Used as: Division Two - Level Two:

Used as: Division One - Level One:

When thinking about A and B, consider what they have in common. They are both divisors of L and they are both multiples of G. When we say that A is a multiple of G, we mean that there exists a number a such that: (a*G = A). Similarly, there exists a number b such that: (b*G = B). The value we want to minimize, A+B is then equal to (a*G + b*G) = G * (a + b). Since G is constant, we are interested in minimizing (a + b) - Note that these two numbers must not have a divisor in common, because if they did, then G would not have been the GCD of A and B.

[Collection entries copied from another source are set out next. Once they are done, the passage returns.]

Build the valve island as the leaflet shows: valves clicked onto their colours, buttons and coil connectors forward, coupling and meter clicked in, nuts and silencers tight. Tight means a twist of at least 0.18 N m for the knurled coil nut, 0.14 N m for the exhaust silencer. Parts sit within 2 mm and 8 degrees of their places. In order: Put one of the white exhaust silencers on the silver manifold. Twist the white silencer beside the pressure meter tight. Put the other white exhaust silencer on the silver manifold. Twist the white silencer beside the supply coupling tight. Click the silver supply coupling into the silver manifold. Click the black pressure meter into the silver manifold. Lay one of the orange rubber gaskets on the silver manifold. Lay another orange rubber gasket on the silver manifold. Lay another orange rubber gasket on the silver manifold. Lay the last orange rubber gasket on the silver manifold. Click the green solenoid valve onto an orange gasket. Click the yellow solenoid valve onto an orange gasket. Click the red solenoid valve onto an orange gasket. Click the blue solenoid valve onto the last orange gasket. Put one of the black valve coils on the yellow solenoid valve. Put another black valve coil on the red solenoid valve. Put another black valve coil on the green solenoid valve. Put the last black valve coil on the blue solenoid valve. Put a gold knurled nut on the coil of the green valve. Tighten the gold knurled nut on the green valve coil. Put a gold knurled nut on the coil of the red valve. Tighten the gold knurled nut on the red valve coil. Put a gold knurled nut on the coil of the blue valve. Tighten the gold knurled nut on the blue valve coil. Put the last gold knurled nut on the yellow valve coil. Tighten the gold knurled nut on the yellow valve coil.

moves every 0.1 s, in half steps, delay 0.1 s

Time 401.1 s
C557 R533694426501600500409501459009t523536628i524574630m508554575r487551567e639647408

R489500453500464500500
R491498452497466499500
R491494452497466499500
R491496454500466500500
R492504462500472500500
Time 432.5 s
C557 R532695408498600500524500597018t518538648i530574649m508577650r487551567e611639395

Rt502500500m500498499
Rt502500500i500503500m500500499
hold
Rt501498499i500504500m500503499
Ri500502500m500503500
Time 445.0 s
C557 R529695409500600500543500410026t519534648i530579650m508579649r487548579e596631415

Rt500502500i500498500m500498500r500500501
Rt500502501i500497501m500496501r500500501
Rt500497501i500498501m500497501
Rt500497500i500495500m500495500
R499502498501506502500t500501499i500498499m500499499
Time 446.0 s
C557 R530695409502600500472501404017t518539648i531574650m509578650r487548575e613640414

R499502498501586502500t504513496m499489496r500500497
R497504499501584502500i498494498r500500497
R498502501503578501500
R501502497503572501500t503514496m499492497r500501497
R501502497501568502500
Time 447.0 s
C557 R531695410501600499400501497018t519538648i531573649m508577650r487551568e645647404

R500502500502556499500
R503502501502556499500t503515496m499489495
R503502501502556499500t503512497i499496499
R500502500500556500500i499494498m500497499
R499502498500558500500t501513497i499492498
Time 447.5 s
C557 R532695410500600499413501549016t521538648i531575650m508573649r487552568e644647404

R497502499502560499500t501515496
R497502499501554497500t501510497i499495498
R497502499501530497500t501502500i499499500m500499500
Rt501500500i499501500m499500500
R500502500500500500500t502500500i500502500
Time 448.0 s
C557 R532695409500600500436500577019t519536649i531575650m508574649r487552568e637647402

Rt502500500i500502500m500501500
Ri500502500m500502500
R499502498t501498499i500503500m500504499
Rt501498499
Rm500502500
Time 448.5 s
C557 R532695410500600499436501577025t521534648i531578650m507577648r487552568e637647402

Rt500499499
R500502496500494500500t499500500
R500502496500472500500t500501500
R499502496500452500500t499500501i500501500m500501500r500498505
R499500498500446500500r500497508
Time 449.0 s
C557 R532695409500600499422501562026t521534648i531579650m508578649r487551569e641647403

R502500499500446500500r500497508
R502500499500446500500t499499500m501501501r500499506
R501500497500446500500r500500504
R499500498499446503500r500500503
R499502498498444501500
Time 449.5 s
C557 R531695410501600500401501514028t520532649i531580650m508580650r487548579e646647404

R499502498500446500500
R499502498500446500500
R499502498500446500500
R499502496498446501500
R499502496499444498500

a and b will still be divisors of L. In fact, consider the known relation: lcm(A,B) = A*B / GCD(A,B). It translates to L = A*B/G, which can translate to: L/G = A/G * B/G or: ( L/G = a * b ). This means for a given value of b, a = (L/G)/b. More than that, a and b are both divisors of (L/G). At this point, it is useful to know that it is possible to get all divisors of a number L/G in O(sqrt(L/G)) time. You can thus iterate through all divisors a of L/G, and let b = L/G/a, this is enough to find all possible pairs (a,b) (Remember though that by the first paragraph, these must be pair-wise coprime (no divisor in common)). We can then, for each of those pairs calculate a+b and then take the minimum of the values we found.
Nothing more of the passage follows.